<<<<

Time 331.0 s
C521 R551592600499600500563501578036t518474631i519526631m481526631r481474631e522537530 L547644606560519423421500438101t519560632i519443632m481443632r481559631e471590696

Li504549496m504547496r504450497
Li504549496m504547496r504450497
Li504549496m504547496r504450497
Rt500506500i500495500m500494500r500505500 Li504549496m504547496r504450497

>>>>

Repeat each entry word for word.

Time 331.0 s
C521 R551592600499600500563501578036t518474631i519526631m481526631r481474631e522537530 L547644606560519423421500438101t519560632i519443632m481443632r481559631e471590696

Li504549496m504547496r504450497
Li504549496m504547496r504450497
Li504549496m504547496r504450497
Rt500506500i500495500m500494500r500505500 Li504549496m504547496r504450497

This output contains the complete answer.